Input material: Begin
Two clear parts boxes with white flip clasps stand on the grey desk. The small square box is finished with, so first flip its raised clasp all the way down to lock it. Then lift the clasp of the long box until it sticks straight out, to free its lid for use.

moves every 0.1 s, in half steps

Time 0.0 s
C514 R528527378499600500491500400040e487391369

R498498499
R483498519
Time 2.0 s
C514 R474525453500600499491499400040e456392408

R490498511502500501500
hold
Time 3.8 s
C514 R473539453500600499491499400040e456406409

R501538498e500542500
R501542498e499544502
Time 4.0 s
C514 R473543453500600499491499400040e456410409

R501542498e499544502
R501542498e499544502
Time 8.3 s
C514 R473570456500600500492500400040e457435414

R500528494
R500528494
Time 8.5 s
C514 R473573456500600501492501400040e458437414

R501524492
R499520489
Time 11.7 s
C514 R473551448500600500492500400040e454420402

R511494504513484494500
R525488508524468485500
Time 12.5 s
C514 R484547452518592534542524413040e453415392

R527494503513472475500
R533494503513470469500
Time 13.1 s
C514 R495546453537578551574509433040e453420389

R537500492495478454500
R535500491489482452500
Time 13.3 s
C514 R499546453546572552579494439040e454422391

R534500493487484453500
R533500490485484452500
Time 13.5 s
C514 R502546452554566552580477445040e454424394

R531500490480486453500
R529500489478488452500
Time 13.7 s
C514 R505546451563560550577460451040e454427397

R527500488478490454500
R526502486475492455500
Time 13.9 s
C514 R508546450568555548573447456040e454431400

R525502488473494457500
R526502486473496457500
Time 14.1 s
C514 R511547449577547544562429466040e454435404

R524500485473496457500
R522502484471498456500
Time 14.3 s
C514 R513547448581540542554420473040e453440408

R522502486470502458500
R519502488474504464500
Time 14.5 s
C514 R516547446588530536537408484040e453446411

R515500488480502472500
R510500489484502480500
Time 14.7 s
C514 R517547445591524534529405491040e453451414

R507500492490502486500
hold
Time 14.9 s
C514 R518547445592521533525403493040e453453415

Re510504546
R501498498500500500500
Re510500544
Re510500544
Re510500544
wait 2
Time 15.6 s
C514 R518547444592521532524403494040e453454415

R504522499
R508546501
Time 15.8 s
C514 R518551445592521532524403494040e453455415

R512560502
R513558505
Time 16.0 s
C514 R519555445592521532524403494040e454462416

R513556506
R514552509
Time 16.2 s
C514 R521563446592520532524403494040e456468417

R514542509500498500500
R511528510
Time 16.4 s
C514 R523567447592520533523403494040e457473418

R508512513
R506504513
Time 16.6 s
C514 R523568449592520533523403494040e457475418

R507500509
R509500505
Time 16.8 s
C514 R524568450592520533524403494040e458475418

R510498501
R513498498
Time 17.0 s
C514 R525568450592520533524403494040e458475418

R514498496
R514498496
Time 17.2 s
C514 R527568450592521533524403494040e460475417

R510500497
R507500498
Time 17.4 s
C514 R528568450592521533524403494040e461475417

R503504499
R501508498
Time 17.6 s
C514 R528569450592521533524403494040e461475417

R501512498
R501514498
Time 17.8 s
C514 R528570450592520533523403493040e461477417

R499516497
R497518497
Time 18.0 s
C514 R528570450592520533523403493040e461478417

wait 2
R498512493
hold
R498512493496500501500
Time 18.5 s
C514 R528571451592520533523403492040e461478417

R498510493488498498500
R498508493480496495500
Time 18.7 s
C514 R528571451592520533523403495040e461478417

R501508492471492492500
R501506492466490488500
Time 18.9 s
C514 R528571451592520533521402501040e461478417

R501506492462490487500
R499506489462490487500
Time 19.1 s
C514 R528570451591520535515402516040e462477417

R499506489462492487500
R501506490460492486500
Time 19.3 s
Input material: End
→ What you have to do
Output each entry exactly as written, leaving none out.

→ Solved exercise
Two clear parts boxes with white flip clasps stand on the grey desk. The small square box is finished with, so first flip its raised clasp all the way down to lock it. Then lift the clasp of the long box until it sticks straight out, to free its lid for use.

moves every 0.1 s, in half steps

Time 0.0 s
C514 R528527378499600500491500400040e487391369

R498498499
R483498519
Time 2.0 s
C514 R474525453500600499491499400040e456392408

R490498511502500501500
hold
Time 3.8 s
C514 R473539453500600499491499400040e456406409

R501538498e500542500
R501542498e499544502
Time 4.0 s
C514 R473543453500600499491499400040e456410409

R501542498e499544502
R501542498e499544502
Time 8.3 s
C514 R473570456500600500492500400040e457435414

R500528494
R500528494
Time 8.5 s
C514 R473573456500600501492501400040e458437414

R501524492
R499520489
Time 11.7 s
C514 R473551448500600500492500400040e454420402

R511494504513484494500
R525488508524468485500
Time 12.5 s
C514 R484547452518592534542524413040e453415392

R527494503513472475500
R533494503513470469500
Time 13.1 s
C514 R495546453537578551574509433040e453420389

R537500492495478454500
R535500491489482452500
Time 13.3 s
C514 R499546453546572552579494439040e454422391

R534500493487484453500
R533500490485484452500
Time 13.5 s
C514 R502546452554566552580477445040e454424394

R531500490480486453500
R529500489478488452500
Time 13.7 s
C514 R505546451563560550577460451040e454427397

R527500488478490454500
R526502486475492455500
Time 13.9 s
C514 R508546450568555548573447456040e454431400

R525502488473494457500
R526502486473496457500
Time 14.1 s
C514 R511547449577547544562429466040e454435404

R524500485473496457500
R522502484471498456500
Time 14.3 s
C514 R513547448581540542554420473040e453440408

R522502486470502458500
R519502488474504464500
Time 14.5 s
C514 R516547446588530536537408484040e453446411

R515500488480502472500
R510500489484502480500
Time 14.7 s
C514 R517547445591524534529405491040e453451414

R507500492490502486500
hold
Time 14.9 s
C514 R518547445592521533525403493040e453453415

Re510504546
R501498498500500500500
Re510500544
Re510500544
Re510500544
wait 2
Time 15.6 s
C514 R518547444592521532524403494040e453454415

R504522499
R508546501
Time 15.8 s
C514 R518551445592521532524403494040e453455415

R512560502
R513558505
Time 16.0 s
C514 R519555445592521532524403494040e454462416

R513556506
R514552509
Time 16.2 s
C514 R521563446592520532524403494040e456468417

R514542509500498500500
R511528510
Time 16.4 s
C514 R523567447592520533523403494040e457473418

R508512513
R506504513
Time 16.6 s
C514 R523568449592520533523403494040e457475418

R507500509
R509500505
Time 16.8 s
C514 R524568450592520533524403494040e458475418

R510498501
R513498498
Time 17.0 s
C514 R525568450592520533524403494040e458475418

R514498496
R514498496
Time 17.2 s
C514 R527568450592521533524403494040e460475417

R510500497
R507500498
Time 17.4 s
C514 R528568450592521533524403494040e461475417

R503504499
R501508498
Time 17.6 s
C514 R528569450592521533524403494040e461475417

R501512498
R501514498
Time 17.8 s
C514 R528570450592520533523403493040e461477417

R499516497
R497518497
Time 18.0 s
C514 R528570450592520533523403493040e461478417

wait 2
R498512493
hold
R498512493496500501500
Time 18.5 s
C514 R528571451592520533523403492040e461478417

R498510493488498498500
R498508493480496495500
Time 18.7 s
C514 R528571451592520533523403495040e461478417

R501508492471492492500
R501506492466490488500
Time 18.9 s
C514 R528571451592520533521402501040e461478417

R501506492462490487500
R499506489462490487500
Time 19.1 s
C514 R528570451591520535515402516040e462477417

R499506489462492487500
R501506490460492486500
Time 19.3 s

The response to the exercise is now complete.